O negro acabou sendo ferroviário; casou-se, tornou-se pai de dois filhos; ficou viúvo, casou-se novamente, tornando-se pai de mais três filhas. Pelo que conta o Yabiku, o Bassu – apelido de Cipriano Laureano do Rosário (1919-1983) -, só trouxe alegria à sua família. Além de falar, cantava em okinawano tocando shamisen (uma espécie de guitarra okinawana de três cordas). Trouxe aos amarelos a alegria dos negros.

Por volta de 1980, o Yabiku foi com alguns parentes visitar o Bassu. Foram atendidos por uma jovem negra que gritou pra mãe: “A família do pai está aqui”. E, de forma educada, “a família” foi recebida.

Os japoneses sempre deram muita atenção à educação. Para ilustrar esse fato, sabe-se que, em 1938, quando Getúlio Vargas proibiu escolas estrangeiras em nosso país, havia em São Paulo 8 escolas italianas, 20 escolas alemãs e nada menos que 294 escolas japonesas.

Além das escolas, muitas associações nipônicas foram fundadas. No início eram separadas – japonesas e okinawanas. Em nossa cidade, temos a Ucens, União Cultural e Esportiva Nipo-Brasileira de Sorocaba, que desde a sua fundação agregou japoneses e okinawanos. E, suponho, até bassus brasileiros.

 

Adalberto Nascimento
(⭐6/6/1946 | ➕1/7/2019)

Associado n.º 1 da AEASMS, servidor municipal aposentado, ex-secretário de Edificações e Urbanismo (1983/88), de Transportes e presidente da Urbes (1993/96).

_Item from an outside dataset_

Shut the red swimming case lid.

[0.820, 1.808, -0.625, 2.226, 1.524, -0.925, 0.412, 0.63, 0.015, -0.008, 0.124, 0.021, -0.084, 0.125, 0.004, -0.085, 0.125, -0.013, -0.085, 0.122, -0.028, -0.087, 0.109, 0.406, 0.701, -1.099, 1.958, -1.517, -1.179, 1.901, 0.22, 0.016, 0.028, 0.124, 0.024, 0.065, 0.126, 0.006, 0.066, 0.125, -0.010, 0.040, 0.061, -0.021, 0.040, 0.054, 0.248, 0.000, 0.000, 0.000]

Engenheiro civil graduado pela Poli-USP (1972), pós-graduado na área de Transportes, atuou como engenheiro, consultor e professor universitário.

Escritor, autor de livros de crônicas e curiosidades matemáticas e membro da Academia Sorocabana de Letras, colaborava semanalmente com este site nos espaços Coluna do Dal e Desafio do Prof.º Dal

[Artigo publicado originalmente pelo Jornal Cruzeiro do Sul em 6 de janeiro de 2013]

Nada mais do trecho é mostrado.